新城从来没有出动过那么多警力,只为追一个罪犯。现在是追踪的最后时刻,警察们已经可以轻而易举地抓到他。凶悍的“花儿”受了伤,而且毫无抵抗力。可是他还一直在跑。在“花儿”身后满是警笛的声音。对他喊话的声音越来越大。不过他现在管不了那么多,唯一重要的事情就是把娃娃送到她手里。他那粗糙而有力的大手里紧紧抓着个已经沾上血水的娃娃。

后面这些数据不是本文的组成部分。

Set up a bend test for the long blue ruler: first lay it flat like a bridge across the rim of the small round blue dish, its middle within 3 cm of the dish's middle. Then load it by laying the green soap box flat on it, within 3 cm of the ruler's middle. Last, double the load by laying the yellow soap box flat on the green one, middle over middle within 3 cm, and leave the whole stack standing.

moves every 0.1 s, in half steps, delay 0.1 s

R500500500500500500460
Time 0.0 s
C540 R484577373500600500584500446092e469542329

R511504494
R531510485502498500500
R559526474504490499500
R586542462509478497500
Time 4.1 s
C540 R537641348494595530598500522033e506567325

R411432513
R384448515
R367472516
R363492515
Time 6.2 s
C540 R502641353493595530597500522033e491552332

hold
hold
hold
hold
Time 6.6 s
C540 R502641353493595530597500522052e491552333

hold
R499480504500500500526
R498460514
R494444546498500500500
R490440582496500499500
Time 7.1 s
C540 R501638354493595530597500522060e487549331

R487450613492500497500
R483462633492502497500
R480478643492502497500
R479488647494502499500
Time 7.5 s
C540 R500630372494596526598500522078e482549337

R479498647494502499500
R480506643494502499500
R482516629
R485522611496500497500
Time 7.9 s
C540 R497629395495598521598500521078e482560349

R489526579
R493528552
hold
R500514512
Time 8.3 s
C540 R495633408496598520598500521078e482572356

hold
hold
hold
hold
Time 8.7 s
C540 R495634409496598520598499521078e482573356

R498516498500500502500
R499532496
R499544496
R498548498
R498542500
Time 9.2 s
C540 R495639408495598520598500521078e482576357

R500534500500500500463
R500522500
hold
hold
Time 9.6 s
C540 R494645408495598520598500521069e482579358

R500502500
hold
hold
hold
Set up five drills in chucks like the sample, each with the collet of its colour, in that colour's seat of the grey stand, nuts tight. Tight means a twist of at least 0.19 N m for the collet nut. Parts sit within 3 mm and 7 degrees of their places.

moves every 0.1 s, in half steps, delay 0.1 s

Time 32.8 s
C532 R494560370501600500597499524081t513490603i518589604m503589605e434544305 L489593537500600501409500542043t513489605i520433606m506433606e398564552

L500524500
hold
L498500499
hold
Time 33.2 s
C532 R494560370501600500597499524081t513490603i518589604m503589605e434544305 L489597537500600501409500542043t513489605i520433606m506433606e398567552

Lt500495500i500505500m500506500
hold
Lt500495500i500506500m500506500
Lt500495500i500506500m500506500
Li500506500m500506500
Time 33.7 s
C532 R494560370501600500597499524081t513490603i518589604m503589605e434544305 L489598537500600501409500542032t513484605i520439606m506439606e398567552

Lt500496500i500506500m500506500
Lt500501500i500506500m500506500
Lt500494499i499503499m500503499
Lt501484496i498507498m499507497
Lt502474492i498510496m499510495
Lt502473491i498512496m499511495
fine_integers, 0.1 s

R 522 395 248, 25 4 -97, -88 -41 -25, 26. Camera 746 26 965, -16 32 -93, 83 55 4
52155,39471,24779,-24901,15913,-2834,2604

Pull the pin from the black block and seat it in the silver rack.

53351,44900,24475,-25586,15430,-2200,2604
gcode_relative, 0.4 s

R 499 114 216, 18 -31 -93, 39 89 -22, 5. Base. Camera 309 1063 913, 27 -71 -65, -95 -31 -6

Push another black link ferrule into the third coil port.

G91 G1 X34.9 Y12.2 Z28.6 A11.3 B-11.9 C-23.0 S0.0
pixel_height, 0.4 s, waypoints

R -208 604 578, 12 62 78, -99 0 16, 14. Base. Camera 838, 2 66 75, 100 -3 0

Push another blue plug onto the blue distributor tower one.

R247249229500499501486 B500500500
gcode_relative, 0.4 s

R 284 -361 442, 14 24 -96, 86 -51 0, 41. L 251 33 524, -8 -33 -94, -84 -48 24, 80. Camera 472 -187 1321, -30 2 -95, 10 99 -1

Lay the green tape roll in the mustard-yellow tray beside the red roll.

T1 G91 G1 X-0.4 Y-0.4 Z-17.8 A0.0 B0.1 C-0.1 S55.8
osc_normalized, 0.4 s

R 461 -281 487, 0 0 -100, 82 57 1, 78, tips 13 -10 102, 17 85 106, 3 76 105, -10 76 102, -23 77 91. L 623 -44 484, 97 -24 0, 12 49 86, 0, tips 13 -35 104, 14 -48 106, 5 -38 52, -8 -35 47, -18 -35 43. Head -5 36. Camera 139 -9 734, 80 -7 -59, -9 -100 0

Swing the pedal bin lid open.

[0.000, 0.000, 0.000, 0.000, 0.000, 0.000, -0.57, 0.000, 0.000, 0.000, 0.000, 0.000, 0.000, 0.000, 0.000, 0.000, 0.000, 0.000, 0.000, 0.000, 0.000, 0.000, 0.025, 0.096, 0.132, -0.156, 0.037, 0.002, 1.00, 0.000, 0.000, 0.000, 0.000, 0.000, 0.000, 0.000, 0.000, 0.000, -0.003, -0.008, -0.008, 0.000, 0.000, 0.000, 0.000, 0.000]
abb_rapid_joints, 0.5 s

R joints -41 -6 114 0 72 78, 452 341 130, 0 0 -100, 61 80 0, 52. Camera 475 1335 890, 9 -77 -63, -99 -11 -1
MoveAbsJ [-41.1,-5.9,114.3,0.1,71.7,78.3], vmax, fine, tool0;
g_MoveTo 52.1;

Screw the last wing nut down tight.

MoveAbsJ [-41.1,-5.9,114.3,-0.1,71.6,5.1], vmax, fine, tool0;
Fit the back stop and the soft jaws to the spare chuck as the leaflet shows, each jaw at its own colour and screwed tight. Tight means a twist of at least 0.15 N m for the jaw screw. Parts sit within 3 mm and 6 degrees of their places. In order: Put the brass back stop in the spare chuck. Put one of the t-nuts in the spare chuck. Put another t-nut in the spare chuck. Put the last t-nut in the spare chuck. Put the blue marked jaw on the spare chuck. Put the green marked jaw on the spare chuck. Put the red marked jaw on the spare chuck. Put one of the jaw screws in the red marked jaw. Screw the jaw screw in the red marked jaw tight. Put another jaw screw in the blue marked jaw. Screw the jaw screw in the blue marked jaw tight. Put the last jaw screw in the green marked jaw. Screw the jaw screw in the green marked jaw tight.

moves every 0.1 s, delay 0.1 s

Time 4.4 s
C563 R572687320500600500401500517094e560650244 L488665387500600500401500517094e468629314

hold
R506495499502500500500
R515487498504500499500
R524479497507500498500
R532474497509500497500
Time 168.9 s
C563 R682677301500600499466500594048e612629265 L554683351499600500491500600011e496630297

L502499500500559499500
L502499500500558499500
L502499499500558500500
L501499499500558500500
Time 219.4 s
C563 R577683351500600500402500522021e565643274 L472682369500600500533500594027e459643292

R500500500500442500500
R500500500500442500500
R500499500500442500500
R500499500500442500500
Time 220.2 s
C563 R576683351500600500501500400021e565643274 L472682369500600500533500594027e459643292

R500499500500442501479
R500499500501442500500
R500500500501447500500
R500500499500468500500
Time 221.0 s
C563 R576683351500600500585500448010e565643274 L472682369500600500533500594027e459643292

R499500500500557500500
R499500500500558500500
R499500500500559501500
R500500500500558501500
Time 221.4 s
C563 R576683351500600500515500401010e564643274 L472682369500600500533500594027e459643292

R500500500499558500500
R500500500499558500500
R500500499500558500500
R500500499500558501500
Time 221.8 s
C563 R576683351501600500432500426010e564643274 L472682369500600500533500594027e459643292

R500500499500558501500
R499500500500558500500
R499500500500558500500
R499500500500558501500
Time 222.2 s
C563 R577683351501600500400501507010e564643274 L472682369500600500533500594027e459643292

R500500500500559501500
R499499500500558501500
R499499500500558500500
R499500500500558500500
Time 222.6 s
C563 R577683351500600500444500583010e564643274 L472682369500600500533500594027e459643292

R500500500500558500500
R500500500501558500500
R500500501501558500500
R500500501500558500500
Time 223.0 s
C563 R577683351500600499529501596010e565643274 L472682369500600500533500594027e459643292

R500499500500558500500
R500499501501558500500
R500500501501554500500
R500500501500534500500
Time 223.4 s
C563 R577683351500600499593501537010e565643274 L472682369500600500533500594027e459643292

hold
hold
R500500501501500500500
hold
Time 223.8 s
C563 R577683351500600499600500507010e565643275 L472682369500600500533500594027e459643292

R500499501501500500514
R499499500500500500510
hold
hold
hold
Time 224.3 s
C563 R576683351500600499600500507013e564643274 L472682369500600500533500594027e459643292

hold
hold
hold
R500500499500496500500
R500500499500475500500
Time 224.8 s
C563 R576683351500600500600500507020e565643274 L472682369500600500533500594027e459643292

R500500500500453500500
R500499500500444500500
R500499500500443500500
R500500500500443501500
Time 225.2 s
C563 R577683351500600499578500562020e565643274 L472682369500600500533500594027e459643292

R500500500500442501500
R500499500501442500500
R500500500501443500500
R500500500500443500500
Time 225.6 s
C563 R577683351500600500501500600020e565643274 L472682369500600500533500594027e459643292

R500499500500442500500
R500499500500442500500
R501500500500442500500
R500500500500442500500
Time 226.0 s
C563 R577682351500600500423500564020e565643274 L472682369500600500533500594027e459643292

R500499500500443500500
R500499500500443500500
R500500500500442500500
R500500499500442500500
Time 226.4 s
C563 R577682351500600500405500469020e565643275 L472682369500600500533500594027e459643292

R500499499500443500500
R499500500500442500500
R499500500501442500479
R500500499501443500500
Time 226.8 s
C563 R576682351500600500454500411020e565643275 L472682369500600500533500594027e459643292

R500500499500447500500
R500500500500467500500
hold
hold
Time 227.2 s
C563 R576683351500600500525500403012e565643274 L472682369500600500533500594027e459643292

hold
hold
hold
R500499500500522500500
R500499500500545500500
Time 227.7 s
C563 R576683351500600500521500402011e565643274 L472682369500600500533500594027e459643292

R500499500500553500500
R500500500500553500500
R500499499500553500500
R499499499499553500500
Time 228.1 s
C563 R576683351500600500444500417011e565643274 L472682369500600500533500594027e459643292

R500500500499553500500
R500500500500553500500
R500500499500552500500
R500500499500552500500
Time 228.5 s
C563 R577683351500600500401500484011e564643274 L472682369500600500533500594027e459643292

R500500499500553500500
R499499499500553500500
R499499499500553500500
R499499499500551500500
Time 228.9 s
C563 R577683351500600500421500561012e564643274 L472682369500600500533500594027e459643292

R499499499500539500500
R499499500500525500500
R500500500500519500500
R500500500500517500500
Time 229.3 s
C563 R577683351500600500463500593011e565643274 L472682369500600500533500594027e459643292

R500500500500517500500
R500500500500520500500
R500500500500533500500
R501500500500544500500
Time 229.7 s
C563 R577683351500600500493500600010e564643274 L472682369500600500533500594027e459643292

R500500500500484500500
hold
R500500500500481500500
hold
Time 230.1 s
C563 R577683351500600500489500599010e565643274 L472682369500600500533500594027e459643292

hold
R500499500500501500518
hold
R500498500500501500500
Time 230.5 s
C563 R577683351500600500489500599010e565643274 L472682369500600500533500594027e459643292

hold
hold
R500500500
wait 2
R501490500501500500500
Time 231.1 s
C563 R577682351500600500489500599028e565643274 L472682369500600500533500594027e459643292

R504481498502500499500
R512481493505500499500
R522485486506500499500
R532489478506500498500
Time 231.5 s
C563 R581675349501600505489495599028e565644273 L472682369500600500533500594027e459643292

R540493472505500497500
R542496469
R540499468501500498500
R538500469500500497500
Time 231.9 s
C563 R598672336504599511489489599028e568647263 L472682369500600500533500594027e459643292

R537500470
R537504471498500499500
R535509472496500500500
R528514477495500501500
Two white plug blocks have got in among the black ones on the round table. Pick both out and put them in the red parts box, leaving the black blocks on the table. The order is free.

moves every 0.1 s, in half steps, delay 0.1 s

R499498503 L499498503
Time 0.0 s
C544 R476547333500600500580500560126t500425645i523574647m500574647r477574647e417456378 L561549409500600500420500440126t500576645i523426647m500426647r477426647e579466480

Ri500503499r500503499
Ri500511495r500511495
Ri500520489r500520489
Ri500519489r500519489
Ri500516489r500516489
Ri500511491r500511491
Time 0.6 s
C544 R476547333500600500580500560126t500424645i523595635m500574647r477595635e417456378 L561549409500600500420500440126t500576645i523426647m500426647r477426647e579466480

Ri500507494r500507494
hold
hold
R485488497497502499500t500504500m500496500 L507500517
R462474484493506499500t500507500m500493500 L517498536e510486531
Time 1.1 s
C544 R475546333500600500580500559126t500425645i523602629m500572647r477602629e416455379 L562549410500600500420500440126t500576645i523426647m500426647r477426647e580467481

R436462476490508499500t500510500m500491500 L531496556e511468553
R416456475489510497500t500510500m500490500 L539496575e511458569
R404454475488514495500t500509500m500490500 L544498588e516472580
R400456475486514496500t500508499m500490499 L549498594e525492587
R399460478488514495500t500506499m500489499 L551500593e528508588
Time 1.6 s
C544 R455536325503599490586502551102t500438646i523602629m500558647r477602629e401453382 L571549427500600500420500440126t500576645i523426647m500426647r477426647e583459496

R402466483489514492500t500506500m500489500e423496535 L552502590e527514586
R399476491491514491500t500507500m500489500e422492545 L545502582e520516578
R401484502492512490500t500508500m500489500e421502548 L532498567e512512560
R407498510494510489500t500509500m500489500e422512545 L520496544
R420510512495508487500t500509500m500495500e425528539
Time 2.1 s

“只要把这娃娃送给她……然后,你们愿意怎么对付我都行!但是我得把这个给她……”
警察的枪又响了。这第二次的警告射中了匪徒的胳膊,鲜红的血液从大臂上流下,顺着手掌把娃娃凹陷的眼睛染成红色。
“一定要把这个给她!她在等。”他再一次张开两片干裂丑陋的嘴唇对自己,也对那些抓他的警察喊道:“世界上最大的罪恶就是让孩子失望!”
“停在原地!这是最后一次警告!”
枪再次响了,血从“花儿”的额头上流下来…
纸片不完整,故事到这里就停住了,似乎后面还应该再有几行字。马波抬起头,心里不禁有些酸楚。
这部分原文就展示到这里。